The Graphical Output (ordered bars):

bar2 <- ggplot(mutate(purchase, Purchase =fct_infreq(Purchase)))+ 
  geom_bar(aes(x = Purchase), width = .5) + ggtitle("Soft Drink Purchases") 
bar2

Pie Chart

  • Provides another graphical device for presenting the frequency, relative frequency, or percent frequency distributions for qualitative data.
  • The pie chart makes use of sectors of a circle where the numerical values presented by each sector could be the frequencies, relative frequencies or percent frequencies.
  • The angle of a sector is proportional to the frequency of each of the categories of the variable.

The Dot Plot

  • Similar to a bar graph.
  • The height, represented by the number of dots, equals the number of items in a certain category.

Example (Data on the number of cars registered to each household).
Data: 1, 2, 1, 0, 3, 4, 0, 1, 1, 1, 2, 2, 3, 2, 3, 2, 1, 4, 0, 0

The Dot Plot

The R Script

library(ggplot2) 
library(readr) 

# Import the "cars.csv" data file
cars <-read.csv("cars.csv") 

# Generate the plot
dplot <-ggplot(cars, aes(cars)) + geom_dotplot(binwidth = 0.25)

The Dot Plot

The Output Plot

dplot

The Dot Plot

Using the “stripchart” function

The R Script

# Manually construct the data vector.
cars <- c(1, 2, 1, 0, 3, 4, 0, 1, 1, 1,2, 2, 3, 2, 3, 2, 1, 4, 0, 0)

# Creater the dotplot
dplot <- stripchart(cars, method = "stack", at = c(0.05), 
            pch = 20, cex = 3.2, las = 1, frame.plot = FALSE, 
            xlim = c(0,5), main = "Number of Cars Registered")

Stem-and-Leaf Plot

  • It shows both rank order of data as well as the shape.
  • Useful for numerous data.

Example 1

Data: 22, 29, 22, 31, 20, 12, 14, 24, 13, 4, 2, 1

Stem-and-Leaf Plot

The R Script

# Create the data vector
data <- c(22, 29, 22, 31, 20, 12, 14, 24, 13, 4, 2, 1)
# Create the stem-and-leaf plot
stem(data, scale = 1)
  The decimal point is 1 digit(s) to the right of the |

  0 | 124
  1 | 234
  2 | 02249
  3 | 1

Stem-and-Leaf Plot

Example 2

Data: 8.6, 11.7, 9.4, 9.1, 10.2, 11.0, 8.8

Stem-and-Leaf Plot

The R Script

# Create the data vector
data <- c(8.6, 11.7, 9.4, 9.1, 10.2, 11.0, 8.8)
# Create the stem-and-leaf plot
stem(data, scale = 1)
  The decimal point is at the |

   8 | 68
   9 | 14
  10 | 2
  11 | 07

Crosstabulation

A crosstabulation is a tabular summary of data for two variables.
It is also called a contingency table.

The two variables can be:

  • both qualitative
  • both quantitative
  • combination

Crosstabulation

Example: Consider the data below:(named “example.csv”)

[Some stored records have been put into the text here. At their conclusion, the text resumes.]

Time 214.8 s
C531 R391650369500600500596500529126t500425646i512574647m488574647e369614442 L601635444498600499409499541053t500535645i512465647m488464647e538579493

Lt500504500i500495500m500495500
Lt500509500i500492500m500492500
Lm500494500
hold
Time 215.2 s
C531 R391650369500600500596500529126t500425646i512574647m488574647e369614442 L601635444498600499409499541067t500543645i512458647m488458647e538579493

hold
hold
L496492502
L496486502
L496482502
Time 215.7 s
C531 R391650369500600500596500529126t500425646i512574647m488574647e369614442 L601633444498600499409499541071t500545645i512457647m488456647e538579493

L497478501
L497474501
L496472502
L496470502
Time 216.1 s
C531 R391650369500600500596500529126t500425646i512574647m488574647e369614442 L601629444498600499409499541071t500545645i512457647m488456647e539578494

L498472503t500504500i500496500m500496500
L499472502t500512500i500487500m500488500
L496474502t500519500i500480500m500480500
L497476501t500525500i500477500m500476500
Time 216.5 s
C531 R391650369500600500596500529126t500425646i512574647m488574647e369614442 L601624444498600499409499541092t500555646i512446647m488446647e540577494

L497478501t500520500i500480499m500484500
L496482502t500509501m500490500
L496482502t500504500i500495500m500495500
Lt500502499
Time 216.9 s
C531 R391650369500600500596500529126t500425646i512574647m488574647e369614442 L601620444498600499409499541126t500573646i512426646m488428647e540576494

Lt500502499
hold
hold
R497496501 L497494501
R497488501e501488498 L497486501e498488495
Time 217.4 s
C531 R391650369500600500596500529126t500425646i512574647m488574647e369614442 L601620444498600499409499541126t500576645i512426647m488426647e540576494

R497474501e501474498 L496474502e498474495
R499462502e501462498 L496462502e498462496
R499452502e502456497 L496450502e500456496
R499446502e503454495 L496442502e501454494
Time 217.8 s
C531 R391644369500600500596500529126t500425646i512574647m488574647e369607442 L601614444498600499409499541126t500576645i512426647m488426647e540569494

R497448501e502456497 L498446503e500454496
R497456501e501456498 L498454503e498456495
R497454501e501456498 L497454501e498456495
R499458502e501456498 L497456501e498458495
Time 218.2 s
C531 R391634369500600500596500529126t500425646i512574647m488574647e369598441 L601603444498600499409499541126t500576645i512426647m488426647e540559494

Respondent Gender Age Education
1 Male 20 Bachelor’s Degree
2 Male 18 Undergraduate
3 Female 19 Undergraduate
4 Male 25 Bachelor’s Degree
5 Female 37 Master’s Degree
6 Female 15 Undergraduate
7 Female 40 PhD
8 Male 43 Bachelor’s Degree
9 Male 60 Bachelor’s Degree
10 Female 65 Master’s Degree
11 Female 42 Bachelor’s Degree

For the given data:

  1. Create a crosstabulation of Gender vs Education

  2. . Create a crosstabulation of Age vs Education where for the age, classify each respondents as a “Teen” (from 15 to 19 years of age), an “Adult” (from 20 to 59 years of age), or a “Senior” (from 60 years of age and above).